From Retail to 'Medtail'
Landlords with vacant storefronts are turning to dentists and doctors to fill their empty space.
Here are today’s highlights:
Regulations in Des Moines and other cities are chilling entrepreneurship.
DoorDash is getting into finance with merchant cash advances.
Frustrated employers are searching for ways to lure employees back to the office.
Is it any surprise that dry cleaners are giving up?
THE RUSSIAN INVASION
Russia’s invasion of Ukraine brings fresh risk to a global economy already facing challenges: “The economic impact will depend on the scale of the fighting and the new sanctions that the U.S. and its allies have promised. Those penalties would come on top of the more limited sanctions the U.S., the U.K., and the European Union have already rolled out against Russia in response to the Ukraine crisis. Extensive fighting and sanctions that disrupted Russia’s energy exports would have an outsize impact on the European economy, given its heavy dependence on Russian gas. Some European banks and businesses also have extensive ties with Russia.”
“The price of oil surged above $100 a barrel and prices for commodities supplied by Russia such as aluminum and nickel that are key inputs into the automotive industry also leapt.”
“Wheat prices in the U.S. rose to their highest levels since July 2012 on Thursday. Russia and Ukraine are breadbaskets, exporting millions of tons of wheat to fragile economies in the Middle East including Egypt, Turkey and Lebanon.”
“Analyzing the impact of eight shocks that have hit the eurozone economy since September 2001, the economists concluded that businesses are first to react with cuts in investment spending, while households are slower to adjust spending, but when they do the impact is larger.” READ MORE
Here’s how Des Moines and other municipalities chill entrepreneurship: “Opening a brick-and-mortar enterprise during the Covid-19 pandemic presented challenges.
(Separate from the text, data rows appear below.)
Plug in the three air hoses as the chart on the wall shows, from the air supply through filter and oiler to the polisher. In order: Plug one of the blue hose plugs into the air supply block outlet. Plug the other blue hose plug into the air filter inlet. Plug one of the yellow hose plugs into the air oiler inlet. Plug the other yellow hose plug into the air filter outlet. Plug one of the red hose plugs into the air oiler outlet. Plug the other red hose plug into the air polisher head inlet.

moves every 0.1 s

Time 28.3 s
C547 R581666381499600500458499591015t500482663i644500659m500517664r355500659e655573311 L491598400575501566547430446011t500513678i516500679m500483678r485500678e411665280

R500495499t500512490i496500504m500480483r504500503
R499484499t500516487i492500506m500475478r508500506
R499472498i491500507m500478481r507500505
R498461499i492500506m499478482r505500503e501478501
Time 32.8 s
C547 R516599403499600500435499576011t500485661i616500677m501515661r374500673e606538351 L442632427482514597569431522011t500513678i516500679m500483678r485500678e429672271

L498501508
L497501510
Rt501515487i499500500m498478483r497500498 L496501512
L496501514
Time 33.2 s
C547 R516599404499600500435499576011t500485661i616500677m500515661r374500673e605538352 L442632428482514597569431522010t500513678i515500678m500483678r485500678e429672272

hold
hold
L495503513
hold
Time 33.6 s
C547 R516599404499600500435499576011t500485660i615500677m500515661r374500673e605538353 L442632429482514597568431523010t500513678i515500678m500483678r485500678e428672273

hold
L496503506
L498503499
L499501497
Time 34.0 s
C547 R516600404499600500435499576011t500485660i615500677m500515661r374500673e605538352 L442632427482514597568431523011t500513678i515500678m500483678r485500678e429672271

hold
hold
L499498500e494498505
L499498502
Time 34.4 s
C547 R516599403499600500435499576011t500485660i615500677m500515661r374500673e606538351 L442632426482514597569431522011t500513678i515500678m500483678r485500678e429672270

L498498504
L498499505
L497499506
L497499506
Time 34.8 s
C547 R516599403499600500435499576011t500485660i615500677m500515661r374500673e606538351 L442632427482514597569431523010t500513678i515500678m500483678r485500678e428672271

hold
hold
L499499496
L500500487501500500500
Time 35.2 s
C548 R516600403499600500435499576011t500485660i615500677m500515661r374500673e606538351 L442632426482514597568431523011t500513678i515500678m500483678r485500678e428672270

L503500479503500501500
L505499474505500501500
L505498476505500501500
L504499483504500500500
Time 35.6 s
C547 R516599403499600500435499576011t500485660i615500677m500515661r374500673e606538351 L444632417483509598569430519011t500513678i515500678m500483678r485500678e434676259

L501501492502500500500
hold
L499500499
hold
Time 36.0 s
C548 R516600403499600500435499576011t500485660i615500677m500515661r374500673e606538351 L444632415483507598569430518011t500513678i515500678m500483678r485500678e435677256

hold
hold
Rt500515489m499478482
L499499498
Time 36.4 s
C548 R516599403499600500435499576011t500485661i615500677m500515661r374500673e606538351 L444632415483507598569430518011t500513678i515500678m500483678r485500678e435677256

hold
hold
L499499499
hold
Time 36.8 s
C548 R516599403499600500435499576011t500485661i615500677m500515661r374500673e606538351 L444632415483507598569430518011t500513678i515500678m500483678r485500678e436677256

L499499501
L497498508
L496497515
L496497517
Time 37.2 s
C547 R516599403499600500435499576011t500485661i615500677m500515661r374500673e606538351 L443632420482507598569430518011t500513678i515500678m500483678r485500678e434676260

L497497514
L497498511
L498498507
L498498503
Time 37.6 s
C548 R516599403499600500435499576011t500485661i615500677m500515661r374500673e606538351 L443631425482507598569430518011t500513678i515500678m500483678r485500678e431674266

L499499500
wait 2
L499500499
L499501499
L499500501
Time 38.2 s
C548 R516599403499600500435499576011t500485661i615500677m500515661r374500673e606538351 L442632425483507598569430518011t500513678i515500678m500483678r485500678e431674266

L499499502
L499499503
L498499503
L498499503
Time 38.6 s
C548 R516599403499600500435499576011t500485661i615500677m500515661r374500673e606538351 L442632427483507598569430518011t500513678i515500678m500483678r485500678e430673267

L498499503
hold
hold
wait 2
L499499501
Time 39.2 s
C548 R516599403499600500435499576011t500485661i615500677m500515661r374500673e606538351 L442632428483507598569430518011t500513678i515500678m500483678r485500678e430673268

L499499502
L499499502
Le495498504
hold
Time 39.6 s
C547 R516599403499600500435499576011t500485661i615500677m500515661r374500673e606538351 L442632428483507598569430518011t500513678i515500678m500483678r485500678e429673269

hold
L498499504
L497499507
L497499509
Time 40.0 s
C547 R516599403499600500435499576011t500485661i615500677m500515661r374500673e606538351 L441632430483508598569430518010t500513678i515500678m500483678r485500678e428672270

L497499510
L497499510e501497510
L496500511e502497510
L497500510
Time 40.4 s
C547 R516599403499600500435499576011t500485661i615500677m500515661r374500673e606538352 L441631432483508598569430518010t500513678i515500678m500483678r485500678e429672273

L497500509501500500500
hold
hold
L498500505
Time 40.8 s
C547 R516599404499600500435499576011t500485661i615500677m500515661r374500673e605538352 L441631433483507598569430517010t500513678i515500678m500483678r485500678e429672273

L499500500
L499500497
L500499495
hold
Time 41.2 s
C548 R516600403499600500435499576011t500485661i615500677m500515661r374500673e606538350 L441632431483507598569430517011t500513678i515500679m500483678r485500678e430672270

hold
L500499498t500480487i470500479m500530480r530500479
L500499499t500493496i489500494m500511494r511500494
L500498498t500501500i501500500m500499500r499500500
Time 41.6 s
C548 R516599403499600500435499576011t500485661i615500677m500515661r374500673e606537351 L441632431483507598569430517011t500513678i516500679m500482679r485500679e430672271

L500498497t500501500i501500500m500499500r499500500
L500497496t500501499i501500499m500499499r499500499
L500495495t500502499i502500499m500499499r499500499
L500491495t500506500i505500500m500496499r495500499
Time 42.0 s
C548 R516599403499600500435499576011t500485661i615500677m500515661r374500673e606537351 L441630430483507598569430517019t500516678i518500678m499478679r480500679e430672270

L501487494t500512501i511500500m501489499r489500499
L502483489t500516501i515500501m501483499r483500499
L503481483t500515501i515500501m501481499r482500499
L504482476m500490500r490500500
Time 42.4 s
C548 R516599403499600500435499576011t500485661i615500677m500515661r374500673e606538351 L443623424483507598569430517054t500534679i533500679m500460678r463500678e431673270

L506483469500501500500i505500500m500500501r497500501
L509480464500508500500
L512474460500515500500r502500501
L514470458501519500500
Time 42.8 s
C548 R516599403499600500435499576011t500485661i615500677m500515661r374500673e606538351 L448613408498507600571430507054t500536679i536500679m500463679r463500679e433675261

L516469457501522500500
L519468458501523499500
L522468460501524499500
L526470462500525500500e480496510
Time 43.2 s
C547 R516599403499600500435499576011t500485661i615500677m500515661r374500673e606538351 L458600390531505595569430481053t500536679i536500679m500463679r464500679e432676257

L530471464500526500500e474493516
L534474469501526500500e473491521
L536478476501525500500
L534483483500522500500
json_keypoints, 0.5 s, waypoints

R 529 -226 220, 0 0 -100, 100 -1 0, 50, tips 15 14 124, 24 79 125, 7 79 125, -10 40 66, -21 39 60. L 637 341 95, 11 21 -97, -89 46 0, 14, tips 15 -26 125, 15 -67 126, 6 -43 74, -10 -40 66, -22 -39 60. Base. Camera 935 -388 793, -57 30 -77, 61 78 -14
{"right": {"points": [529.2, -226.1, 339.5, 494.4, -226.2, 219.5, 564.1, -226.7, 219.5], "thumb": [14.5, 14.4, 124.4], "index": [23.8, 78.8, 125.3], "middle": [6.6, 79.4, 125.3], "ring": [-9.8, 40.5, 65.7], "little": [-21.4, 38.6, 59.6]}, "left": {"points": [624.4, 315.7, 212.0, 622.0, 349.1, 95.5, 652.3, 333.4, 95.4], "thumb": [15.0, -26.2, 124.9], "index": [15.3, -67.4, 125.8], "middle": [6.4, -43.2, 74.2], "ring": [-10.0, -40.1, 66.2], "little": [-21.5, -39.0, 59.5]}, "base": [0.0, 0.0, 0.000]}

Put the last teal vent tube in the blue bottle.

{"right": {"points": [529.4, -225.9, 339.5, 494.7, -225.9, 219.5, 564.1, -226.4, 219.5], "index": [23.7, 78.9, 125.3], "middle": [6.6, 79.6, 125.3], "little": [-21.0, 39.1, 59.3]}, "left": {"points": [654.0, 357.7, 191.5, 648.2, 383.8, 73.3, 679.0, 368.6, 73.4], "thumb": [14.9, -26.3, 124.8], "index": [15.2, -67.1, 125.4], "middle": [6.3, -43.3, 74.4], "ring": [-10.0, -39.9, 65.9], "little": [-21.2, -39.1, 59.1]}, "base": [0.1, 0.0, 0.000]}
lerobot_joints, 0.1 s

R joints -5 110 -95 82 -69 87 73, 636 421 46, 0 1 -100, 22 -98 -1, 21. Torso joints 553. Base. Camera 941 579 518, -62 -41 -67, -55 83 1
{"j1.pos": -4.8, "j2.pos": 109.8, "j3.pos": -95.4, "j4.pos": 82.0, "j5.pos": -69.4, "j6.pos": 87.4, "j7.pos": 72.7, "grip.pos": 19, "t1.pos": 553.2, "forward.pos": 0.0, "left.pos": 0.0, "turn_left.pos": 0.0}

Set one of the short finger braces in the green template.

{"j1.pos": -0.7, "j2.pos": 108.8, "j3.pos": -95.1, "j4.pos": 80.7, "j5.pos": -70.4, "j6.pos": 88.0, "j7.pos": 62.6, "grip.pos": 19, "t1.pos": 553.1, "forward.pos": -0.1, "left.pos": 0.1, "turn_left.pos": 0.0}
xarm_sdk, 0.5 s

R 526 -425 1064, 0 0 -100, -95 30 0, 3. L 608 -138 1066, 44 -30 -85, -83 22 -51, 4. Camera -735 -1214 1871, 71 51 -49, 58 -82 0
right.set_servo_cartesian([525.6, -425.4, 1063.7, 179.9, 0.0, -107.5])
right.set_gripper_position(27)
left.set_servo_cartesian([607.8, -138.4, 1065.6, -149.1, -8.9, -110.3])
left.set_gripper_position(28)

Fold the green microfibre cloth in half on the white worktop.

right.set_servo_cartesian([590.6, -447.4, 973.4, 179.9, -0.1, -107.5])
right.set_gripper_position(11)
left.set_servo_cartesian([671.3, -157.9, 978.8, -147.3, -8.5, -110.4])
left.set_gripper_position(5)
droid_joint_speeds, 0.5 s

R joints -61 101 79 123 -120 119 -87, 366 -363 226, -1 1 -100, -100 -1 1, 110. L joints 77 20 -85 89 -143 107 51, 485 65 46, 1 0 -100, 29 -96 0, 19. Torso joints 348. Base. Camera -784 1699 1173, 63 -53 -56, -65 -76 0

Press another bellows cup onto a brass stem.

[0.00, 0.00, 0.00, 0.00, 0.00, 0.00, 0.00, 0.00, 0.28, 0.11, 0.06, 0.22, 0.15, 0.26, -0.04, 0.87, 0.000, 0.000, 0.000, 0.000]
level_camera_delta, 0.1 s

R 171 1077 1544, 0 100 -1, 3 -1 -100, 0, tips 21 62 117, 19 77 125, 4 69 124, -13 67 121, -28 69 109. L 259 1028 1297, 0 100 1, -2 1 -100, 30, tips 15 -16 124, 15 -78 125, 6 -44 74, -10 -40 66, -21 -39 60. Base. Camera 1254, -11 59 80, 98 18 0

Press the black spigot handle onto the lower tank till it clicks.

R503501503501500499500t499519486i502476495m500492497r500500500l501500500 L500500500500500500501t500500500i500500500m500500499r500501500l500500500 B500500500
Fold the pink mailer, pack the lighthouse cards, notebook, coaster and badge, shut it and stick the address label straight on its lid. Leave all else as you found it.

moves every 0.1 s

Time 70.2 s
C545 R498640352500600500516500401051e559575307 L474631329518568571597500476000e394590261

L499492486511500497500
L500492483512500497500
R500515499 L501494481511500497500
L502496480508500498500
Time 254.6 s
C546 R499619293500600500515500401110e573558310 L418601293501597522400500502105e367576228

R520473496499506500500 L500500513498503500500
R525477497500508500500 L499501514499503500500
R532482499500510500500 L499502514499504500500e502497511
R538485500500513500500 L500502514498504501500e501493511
But as [Sara] Hopkins moved forward with her project, she realized that her biggest obstacle was not the economic uncertainty that came with the pandemic, but City Hall. Des Moines requires aspiring entrepreneurs to navigate a long, complex and expensive approval process that shuts down many ventures before they get started. ‘It felt like the rules were designed to make it difficult for someone like me to start up,’ Hopkins says.
“The study, published Feb. 8, 2022, analyzes city codes and startup requirements for five common business types in 20 U.S. cities, including Des Moines.”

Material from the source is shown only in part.